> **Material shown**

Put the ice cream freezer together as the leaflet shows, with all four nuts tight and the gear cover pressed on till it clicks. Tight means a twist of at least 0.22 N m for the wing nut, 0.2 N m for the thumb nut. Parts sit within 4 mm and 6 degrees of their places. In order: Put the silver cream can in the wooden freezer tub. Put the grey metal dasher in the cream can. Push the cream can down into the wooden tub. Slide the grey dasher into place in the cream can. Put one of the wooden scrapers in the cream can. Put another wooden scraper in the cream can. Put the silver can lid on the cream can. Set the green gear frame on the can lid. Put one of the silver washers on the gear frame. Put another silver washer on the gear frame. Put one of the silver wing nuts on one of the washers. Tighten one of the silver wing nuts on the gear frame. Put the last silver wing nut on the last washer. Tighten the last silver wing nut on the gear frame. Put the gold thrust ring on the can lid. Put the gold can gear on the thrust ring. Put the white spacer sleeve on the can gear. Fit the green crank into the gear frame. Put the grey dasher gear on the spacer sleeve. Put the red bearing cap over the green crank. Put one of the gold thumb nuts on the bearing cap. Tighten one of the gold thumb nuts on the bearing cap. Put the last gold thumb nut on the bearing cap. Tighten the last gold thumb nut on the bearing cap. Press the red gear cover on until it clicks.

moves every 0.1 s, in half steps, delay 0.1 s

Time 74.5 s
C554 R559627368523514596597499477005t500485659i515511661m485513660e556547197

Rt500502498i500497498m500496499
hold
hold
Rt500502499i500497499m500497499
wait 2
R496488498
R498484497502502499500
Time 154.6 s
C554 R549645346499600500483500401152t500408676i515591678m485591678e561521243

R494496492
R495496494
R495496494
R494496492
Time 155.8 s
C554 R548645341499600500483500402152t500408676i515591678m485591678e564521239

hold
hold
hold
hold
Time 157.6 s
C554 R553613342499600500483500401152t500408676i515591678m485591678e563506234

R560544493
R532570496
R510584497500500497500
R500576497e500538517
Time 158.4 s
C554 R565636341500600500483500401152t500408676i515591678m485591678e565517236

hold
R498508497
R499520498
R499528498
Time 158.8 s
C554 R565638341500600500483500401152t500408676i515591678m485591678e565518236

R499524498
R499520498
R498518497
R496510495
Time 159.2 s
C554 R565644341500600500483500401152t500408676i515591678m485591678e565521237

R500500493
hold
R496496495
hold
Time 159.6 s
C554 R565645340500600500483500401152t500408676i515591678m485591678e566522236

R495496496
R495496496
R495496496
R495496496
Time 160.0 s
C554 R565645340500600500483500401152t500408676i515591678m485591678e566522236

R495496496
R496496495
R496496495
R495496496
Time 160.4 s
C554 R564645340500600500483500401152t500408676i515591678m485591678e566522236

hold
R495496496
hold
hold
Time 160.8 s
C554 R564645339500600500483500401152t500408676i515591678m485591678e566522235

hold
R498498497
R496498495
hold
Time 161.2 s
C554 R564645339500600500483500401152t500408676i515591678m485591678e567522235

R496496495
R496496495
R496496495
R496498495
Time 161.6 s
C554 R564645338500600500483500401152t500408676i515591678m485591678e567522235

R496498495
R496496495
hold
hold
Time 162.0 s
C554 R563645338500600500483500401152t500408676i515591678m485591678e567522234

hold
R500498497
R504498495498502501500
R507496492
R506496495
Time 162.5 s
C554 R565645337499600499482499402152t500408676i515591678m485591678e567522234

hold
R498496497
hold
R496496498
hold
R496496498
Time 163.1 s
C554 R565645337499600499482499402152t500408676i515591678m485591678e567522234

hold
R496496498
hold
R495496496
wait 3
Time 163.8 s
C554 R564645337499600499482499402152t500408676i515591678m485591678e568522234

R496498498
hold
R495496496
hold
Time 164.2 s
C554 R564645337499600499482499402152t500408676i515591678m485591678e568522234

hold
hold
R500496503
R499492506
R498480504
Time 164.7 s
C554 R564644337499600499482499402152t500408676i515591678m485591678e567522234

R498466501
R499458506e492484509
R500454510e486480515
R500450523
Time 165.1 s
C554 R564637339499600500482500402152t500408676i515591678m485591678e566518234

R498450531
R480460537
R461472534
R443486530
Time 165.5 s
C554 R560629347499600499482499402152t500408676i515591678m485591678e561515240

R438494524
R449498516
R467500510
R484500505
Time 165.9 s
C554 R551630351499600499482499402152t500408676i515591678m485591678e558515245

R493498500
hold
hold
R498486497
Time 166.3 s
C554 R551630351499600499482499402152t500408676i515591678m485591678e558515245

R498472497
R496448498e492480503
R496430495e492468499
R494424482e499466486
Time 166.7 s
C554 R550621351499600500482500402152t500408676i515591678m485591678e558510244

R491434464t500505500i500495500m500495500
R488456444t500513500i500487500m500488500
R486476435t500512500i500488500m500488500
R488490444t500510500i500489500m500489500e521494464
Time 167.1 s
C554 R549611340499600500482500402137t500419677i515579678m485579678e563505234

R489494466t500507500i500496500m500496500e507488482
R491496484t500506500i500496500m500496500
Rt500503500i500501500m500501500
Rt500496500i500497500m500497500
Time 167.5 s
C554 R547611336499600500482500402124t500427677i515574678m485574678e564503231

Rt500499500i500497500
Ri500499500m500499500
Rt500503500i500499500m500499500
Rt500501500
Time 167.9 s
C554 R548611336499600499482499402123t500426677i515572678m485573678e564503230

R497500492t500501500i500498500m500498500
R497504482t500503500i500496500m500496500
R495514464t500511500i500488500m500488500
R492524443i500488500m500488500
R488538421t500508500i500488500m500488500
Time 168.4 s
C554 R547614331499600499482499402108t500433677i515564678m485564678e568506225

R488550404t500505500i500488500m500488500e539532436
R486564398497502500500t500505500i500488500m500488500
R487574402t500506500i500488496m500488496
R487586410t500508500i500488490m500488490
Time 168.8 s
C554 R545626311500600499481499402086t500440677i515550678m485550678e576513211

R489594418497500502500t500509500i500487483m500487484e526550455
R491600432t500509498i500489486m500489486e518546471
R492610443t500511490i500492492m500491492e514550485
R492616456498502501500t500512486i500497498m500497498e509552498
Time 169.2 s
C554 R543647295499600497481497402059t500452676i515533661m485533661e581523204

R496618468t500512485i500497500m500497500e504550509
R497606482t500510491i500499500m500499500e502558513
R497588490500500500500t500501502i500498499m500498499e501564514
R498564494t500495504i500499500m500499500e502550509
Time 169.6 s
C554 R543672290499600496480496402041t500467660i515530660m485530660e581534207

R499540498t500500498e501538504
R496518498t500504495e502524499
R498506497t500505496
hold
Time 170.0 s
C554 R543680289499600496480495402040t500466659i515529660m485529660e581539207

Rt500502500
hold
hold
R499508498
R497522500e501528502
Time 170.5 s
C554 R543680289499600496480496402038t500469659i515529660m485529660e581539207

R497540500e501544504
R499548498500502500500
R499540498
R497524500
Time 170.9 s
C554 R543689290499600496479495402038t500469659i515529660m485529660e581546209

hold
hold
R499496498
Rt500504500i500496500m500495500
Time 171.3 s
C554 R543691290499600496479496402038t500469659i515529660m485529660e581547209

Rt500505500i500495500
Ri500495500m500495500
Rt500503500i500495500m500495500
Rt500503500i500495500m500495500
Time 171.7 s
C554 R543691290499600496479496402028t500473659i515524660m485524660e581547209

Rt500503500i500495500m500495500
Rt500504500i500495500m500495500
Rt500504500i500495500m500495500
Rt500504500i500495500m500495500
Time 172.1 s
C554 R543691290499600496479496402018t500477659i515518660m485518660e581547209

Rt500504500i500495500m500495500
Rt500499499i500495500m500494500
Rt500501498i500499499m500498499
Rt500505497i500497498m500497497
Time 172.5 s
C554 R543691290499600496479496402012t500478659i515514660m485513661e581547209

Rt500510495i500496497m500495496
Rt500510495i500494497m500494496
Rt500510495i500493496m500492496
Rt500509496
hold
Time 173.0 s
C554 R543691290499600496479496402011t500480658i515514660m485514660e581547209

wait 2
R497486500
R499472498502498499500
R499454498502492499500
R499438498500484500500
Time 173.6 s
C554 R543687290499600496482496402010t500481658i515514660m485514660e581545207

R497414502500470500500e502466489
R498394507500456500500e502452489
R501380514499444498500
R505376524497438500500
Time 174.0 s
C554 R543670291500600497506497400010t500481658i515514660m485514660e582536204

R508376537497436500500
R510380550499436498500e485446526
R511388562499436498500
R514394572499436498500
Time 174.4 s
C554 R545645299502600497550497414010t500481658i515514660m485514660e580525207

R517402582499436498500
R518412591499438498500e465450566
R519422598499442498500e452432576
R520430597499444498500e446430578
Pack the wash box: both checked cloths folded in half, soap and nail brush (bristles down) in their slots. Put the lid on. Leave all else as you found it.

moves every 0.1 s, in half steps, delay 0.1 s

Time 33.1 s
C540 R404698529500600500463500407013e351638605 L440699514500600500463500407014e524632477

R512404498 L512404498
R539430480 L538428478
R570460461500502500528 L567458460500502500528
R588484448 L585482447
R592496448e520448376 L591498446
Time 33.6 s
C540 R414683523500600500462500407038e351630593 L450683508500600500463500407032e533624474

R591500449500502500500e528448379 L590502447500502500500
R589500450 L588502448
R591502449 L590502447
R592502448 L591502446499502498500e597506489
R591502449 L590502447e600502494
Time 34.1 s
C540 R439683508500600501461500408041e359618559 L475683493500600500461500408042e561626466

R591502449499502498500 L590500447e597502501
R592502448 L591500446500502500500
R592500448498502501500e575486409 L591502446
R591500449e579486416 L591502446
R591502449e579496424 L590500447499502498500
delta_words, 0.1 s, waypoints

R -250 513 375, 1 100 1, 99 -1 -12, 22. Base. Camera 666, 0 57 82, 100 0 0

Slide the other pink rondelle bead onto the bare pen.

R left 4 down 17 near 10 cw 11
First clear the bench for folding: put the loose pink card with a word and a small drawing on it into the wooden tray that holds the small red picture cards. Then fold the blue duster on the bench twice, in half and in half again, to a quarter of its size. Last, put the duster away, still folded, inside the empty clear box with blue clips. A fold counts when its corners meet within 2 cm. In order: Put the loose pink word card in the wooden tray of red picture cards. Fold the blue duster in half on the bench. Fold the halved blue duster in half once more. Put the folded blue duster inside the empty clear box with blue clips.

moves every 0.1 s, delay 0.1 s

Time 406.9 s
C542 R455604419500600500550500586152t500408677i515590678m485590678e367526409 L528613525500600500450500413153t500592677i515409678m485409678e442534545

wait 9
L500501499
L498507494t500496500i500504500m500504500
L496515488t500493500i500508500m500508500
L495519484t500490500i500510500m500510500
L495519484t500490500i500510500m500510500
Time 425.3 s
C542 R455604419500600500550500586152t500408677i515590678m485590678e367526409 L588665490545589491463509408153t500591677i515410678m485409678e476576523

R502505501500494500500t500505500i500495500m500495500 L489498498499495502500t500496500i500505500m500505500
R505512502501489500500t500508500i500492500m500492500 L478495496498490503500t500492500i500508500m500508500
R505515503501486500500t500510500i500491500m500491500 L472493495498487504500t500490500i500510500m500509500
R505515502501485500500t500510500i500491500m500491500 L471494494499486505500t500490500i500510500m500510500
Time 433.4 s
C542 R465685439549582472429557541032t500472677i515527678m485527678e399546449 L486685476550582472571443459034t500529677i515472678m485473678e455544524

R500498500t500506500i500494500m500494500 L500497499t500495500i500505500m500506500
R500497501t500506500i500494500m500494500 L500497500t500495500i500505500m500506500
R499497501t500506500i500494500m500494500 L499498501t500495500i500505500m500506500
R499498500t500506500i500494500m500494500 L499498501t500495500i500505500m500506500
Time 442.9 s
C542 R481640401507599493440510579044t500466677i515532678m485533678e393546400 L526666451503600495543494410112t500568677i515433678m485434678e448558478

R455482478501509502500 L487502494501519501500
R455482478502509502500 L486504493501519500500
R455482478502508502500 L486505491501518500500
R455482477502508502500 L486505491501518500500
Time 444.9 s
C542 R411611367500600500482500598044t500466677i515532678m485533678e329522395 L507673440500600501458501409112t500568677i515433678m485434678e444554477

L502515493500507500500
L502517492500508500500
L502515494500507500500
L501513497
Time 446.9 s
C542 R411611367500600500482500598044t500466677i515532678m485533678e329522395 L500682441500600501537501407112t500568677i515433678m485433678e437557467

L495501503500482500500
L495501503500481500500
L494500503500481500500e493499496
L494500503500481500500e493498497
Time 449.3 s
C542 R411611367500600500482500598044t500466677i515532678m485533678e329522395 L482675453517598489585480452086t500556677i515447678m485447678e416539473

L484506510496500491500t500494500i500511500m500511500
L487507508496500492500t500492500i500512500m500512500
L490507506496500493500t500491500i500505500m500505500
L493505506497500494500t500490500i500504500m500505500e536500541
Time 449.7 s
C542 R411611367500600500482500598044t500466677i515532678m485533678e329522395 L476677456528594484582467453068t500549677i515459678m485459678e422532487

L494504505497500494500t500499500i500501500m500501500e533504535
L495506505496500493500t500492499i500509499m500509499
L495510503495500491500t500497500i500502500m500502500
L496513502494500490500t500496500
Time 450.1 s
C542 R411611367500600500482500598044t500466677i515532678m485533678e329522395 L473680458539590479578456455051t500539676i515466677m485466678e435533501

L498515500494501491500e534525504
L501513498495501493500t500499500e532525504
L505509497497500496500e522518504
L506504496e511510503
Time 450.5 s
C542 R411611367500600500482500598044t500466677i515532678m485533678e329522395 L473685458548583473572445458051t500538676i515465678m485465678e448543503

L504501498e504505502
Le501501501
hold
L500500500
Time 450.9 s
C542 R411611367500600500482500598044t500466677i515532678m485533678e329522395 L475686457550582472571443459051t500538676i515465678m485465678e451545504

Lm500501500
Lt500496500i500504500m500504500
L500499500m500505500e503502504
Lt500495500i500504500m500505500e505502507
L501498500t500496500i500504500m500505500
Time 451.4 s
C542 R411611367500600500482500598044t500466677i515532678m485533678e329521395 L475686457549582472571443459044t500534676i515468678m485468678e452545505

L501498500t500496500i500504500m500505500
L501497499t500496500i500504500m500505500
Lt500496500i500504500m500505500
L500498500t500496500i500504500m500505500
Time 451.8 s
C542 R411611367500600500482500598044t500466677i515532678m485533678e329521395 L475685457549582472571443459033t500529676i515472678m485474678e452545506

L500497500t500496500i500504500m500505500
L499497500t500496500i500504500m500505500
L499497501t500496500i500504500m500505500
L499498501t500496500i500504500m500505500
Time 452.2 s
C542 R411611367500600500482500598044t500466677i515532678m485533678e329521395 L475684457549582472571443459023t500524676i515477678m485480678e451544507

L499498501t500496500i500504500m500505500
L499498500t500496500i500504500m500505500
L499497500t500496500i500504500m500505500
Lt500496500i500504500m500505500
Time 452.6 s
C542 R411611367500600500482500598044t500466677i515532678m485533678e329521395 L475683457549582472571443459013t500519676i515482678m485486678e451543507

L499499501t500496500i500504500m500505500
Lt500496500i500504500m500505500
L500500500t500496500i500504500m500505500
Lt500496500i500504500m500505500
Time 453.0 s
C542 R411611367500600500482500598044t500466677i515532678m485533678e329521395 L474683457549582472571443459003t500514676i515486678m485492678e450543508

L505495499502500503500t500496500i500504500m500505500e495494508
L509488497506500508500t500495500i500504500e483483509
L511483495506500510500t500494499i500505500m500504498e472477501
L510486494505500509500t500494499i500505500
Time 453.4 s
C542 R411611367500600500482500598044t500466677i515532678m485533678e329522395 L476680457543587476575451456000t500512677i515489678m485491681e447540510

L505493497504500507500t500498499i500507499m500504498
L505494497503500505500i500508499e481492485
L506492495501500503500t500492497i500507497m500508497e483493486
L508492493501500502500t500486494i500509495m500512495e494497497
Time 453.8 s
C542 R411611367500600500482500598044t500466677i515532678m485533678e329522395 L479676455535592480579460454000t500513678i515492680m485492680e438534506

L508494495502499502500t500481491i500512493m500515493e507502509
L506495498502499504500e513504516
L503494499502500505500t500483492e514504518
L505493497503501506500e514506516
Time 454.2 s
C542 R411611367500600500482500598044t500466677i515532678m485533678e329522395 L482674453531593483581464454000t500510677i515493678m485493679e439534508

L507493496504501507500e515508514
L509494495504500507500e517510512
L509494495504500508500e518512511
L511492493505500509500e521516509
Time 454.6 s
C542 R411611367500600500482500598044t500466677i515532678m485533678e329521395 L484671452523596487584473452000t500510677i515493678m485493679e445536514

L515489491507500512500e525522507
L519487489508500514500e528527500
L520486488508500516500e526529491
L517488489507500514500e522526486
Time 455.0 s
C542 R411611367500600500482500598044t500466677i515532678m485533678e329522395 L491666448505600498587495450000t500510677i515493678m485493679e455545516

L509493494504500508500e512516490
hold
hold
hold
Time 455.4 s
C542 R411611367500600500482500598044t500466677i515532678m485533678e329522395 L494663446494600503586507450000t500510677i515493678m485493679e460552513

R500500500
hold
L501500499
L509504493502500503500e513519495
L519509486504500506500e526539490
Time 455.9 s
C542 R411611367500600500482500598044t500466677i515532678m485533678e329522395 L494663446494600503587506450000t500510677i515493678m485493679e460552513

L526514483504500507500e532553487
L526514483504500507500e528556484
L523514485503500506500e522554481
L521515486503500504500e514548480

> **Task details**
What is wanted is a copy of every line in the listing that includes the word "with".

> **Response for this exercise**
Put the ice cream freezer together as the leaflet shows, with all four nuts tight and the gear cover pressed on till it clicks. Tight means a twist of at least 0.22 N m for the wing nut, 0.2 N m for the thumb nut. Parts sit within 4 mm and 6 degrees of their places. In order: Put the silver cream can in the wooden freezer tub. Put the grey metal dasher in the cream can. Push the cream can down into the wooden tub. Slide the grey dasher into place in the cream can. Put one of the wooden scrapers in the cream can. Put another wooden scraper in the cream can. Put the silver can lid on the cream can. Set the green gear frame on the can lid. Put one of the silver washers on the gear frame. Put another silver washer on the gear frame. Put one of the silver wing nuts on one of the washers. Tighten one of the silver wing nuts on the gear frame. Put the last silver wing nut on the last washer. Tighten the last silver wing nut on the gear frame. Put the gold thrust ring on the can lid. Put the gold can gear on the thrust ring. Put the white spacer sleeve on the can gear. Fit the green crank into the gear frame. Put the grey dasher gear on the spacer sleeve. Put the red bearing cap over the green crank. Put one of the gold thumb nuts on the bearing cap. Tighten one of the gold thumb nuts on the bearing cap. Put the last gold thumb nut on the bearing cap. Tighten the last gold thumb nut on the bearing cap. Press the red gear cover on until it clicks.
First clear the bench for folding: put the loose pink card with a word and a small drawing on it into the wooden tray that holds the small red picture cards. Then fold the blue duster on the bench twice, in half and in half again, to a quarter of its size. Last, put the duster away, still folded, inside the empty clear box with blue clips. A fold counts when its corners meet within 2 cm. In order: Put the loose pink word card in the wooden tray of red picture cards. Fold the blue duster in half on the bench. Fold the halved blue duster in half once more. Put the folded blue duster inside the empty clear box with blue clips.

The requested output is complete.